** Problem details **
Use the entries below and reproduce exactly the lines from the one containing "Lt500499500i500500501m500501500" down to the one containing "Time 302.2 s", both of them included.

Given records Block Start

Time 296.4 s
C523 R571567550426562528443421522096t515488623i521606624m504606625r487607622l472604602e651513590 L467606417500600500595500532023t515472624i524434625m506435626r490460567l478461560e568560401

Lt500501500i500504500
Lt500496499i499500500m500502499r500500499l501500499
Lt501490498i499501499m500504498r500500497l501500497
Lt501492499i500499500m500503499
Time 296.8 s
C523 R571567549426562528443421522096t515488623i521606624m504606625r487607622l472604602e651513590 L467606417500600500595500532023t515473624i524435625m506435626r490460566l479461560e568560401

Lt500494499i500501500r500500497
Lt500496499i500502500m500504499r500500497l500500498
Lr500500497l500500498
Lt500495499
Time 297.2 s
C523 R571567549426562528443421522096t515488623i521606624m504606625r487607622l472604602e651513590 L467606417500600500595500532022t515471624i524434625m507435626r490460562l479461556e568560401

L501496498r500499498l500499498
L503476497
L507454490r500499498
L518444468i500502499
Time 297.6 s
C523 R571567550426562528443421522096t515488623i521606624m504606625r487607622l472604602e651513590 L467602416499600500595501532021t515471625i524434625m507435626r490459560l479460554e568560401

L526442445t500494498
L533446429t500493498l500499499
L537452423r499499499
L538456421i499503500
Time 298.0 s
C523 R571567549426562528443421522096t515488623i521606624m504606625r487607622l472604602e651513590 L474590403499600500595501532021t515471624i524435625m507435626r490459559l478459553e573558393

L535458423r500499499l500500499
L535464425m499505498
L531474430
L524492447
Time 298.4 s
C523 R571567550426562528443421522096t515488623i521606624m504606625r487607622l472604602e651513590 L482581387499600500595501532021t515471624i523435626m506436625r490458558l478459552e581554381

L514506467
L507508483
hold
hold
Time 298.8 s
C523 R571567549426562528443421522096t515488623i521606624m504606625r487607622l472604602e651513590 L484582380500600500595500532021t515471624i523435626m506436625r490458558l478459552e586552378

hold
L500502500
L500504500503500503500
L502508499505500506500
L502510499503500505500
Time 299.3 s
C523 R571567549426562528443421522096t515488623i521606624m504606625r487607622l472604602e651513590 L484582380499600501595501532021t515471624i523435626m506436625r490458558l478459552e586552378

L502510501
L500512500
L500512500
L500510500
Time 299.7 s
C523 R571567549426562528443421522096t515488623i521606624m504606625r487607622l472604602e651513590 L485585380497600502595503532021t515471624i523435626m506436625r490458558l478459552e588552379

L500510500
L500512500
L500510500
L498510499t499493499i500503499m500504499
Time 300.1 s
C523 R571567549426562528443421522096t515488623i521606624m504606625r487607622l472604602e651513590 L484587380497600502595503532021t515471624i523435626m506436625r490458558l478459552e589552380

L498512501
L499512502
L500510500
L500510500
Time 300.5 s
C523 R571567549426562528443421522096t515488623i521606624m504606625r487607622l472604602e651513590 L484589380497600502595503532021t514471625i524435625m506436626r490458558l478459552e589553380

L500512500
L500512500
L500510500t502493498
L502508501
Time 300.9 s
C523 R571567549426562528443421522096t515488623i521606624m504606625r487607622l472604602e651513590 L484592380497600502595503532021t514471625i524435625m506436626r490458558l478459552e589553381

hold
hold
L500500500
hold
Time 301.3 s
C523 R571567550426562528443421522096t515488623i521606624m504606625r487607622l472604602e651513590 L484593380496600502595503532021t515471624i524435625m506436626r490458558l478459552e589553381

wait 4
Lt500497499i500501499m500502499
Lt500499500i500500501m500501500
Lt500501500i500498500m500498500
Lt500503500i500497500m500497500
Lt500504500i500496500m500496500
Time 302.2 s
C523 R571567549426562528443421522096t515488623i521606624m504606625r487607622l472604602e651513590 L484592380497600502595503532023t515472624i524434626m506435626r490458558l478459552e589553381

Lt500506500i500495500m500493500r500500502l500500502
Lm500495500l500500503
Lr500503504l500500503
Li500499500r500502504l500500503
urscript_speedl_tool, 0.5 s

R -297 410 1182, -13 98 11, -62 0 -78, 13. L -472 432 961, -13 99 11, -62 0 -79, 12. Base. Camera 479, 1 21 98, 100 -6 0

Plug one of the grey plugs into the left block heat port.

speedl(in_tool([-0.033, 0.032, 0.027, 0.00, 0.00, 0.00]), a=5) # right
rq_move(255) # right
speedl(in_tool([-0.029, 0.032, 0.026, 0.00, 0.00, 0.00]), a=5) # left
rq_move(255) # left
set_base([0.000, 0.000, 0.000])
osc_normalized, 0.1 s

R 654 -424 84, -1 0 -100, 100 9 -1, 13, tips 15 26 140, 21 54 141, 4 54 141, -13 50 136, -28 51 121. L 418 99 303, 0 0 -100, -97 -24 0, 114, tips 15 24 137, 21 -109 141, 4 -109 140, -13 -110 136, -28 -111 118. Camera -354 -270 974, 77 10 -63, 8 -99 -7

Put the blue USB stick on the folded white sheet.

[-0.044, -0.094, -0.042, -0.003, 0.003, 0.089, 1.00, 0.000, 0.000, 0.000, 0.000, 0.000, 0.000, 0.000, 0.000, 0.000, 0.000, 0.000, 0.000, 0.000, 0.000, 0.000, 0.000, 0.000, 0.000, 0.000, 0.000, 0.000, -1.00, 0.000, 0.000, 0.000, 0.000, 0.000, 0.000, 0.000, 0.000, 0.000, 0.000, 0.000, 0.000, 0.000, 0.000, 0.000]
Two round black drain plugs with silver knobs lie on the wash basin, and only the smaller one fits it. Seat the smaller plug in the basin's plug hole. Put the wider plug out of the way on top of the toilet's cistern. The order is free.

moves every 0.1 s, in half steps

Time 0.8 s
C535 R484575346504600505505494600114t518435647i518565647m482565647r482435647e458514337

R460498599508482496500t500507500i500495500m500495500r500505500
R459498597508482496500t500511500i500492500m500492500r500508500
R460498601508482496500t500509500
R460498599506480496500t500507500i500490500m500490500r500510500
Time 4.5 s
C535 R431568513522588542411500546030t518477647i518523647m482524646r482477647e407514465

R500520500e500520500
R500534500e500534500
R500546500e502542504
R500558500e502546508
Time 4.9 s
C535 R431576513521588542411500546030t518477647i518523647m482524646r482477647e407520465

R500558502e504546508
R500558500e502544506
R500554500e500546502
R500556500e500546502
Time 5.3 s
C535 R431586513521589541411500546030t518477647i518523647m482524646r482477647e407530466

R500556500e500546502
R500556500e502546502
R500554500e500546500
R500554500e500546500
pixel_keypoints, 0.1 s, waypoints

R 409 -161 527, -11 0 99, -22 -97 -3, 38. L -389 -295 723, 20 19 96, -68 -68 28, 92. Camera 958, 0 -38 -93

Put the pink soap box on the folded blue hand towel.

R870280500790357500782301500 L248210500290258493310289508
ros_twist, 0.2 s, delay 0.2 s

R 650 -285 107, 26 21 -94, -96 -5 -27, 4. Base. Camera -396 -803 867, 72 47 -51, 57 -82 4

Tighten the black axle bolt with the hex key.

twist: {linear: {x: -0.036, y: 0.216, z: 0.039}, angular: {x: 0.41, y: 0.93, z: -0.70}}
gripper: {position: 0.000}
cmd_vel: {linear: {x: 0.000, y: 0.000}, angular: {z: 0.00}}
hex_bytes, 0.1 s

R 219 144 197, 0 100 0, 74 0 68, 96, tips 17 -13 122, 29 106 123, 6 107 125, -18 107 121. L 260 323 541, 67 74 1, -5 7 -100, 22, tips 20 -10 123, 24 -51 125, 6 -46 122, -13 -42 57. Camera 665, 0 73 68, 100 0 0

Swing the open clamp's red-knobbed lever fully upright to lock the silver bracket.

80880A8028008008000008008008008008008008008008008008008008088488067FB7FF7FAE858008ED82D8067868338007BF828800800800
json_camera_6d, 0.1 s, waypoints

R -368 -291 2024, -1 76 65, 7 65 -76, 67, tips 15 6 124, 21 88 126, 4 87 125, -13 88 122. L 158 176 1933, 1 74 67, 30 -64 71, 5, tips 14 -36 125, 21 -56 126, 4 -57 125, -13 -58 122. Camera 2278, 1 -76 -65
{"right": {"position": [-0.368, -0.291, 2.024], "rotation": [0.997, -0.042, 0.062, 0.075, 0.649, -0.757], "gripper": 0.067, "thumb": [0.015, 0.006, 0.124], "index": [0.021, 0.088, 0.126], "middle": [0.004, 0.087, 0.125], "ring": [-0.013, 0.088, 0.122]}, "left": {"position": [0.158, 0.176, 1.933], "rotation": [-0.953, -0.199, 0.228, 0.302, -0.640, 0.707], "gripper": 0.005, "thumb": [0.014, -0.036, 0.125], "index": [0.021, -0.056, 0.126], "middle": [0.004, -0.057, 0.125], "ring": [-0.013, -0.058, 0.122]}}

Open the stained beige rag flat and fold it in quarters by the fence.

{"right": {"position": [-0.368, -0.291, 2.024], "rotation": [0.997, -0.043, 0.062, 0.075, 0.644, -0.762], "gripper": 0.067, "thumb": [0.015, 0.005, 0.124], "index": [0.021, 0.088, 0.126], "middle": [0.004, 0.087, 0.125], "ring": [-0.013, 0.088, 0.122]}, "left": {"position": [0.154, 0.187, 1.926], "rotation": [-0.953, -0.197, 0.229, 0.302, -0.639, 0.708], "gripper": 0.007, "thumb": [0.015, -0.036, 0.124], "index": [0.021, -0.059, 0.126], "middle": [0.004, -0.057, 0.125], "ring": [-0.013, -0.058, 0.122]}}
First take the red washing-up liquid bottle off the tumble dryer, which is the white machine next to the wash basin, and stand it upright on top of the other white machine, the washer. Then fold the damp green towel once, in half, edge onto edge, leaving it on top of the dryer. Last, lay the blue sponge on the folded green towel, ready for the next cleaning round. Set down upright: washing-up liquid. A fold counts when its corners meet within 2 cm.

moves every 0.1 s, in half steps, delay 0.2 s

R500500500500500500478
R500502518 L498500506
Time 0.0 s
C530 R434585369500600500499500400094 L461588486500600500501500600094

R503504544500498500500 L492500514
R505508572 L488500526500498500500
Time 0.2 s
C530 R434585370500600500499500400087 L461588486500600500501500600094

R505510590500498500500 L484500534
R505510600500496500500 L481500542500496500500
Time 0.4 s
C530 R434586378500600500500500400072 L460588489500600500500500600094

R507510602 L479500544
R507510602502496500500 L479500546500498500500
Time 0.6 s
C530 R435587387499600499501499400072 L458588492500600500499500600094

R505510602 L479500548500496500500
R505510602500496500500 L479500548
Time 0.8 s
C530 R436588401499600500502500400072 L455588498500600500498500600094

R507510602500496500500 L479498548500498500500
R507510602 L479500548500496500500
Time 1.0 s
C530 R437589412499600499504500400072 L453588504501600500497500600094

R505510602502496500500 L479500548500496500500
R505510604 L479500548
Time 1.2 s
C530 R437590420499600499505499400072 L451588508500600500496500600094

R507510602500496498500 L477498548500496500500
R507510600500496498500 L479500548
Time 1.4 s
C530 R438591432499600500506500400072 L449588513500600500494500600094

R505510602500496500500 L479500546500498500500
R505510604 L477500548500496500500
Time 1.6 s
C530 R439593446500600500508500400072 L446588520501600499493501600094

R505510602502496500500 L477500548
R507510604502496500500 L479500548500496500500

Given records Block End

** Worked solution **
Lt500499500i500500501m500501500
Lt500501500i500498500m500498500
Lt500503500i500497500m500497500
Lt500504500i500496500m500496500
Time 302.2 s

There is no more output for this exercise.